Single by Christie Allen

from the album Magic Rhythm
- B-side: "Count Me Out"
- Released: January 1980
- Recorded: 1979
- Studio: Mayfair Studios, London
- Genre: Pop
- Length: 3:00
- Label: Mushroom
- Songwriter(s): Terry Britten, B. A. Robertson
- Producer(s): Terry Britten

Christie Allen singles chronology
| "Goosebumps" (1979) | "He's My Number One" (1980) | "Magic Rhythm" (1980) |

= He's My Number One =

"He's My Number One" is a pop song written by Terry Britten and B. A. Robertson and recorded by Australian pop singer Christie Allen. The song was released in January 1980 as the fourth single from Allen's debut studio album, Magic Rhythm (1979). The song peaked at number 4 on the Kent Music Report in Australia.

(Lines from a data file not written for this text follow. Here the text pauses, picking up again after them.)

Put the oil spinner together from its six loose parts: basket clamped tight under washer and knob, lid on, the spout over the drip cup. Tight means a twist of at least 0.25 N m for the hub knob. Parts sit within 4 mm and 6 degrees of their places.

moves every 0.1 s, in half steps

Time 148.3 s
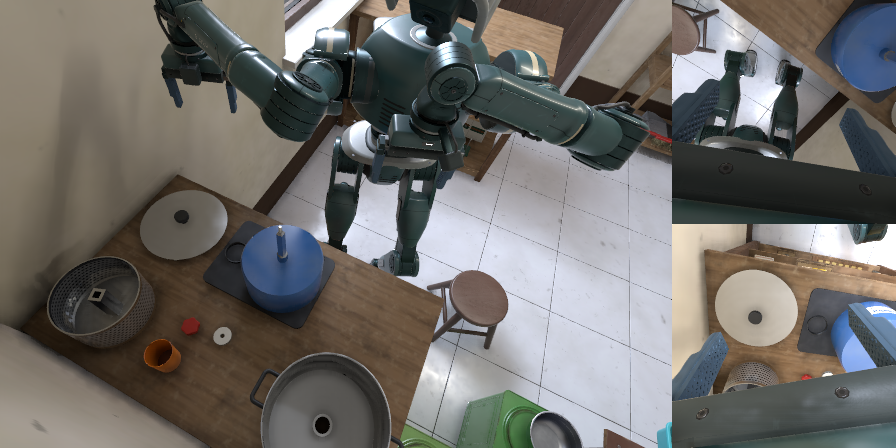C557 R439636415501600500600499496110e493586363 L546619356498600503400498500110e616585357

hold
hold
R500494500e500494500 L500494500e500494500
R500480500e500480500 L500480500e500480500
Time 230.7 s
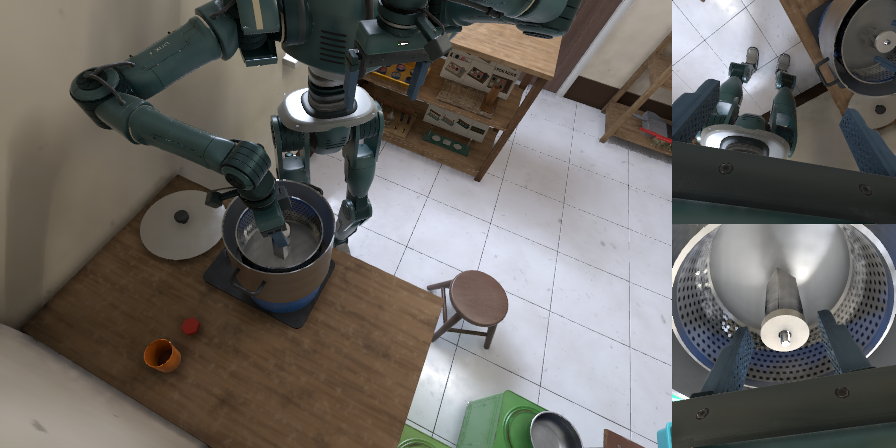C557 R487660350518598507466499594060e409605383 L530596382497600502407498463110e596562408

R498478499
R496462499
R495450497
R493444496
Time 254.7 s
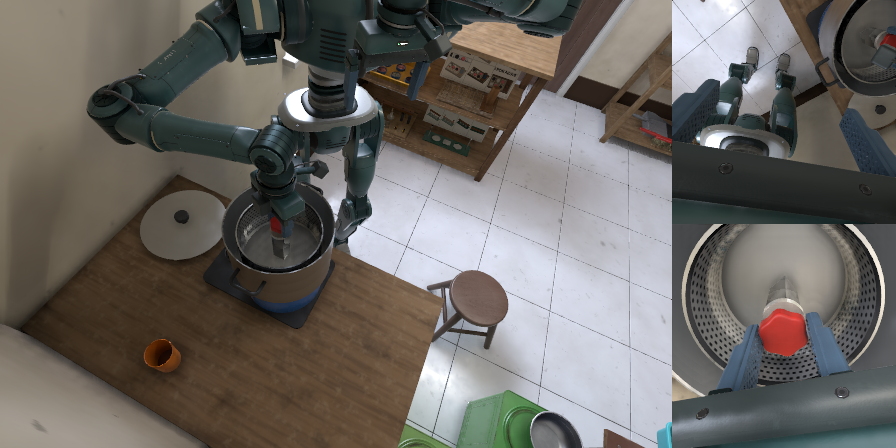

At the 1979 Countdown awards, held on 13 April 1980, Allen performed "He's My Number One". Terry Britten won Best Recorded Songwriter for this song.

== Background ==

"He's My Number One" was released in January 1980 by English-born Australian pop singer, Christie Allen as the fourth single from her debut album, Magic Rhythm (1979), which was produced by English-Australian songwriter and guitarist Terry Britten. Allen had met Britten in Perth in 1977, while she fronted her family band, Pendulum. Britten co-wrote "He's My Number One" with Scottish musician B. A. Robertson. The song peaked at number 4 on the Kent Music Report singles chart in Australia. At the 1979 Countdown Music Awards, held on 13 April 1980, Allen performed "He's My Number One" and Terry Britten won Best Recorded Songwriter for it.

== Track listing ==

7" (K 7757)
- Side A – "He's My Number One" (Terry Britten, B. A. Robertson) – 3:00
- Side B – "Count Me Out" (Britten, B Welch) – 4:04

==Charts==
===Weekly charts===

| Chart (1980) | Peak position |
|---|---|
| Australian Kent Music Report | 4 |

===Year-end charts===

| Chart (1980) | Peak position |
|---|---|
| Australia (Kent Music Report) | 18 |

===Certifications===

| Region | Certification | Certified units/sales |
| Australia (ARIA) | Gold | 50,000^{^} |
^{^} Shipments figures based on certification alone.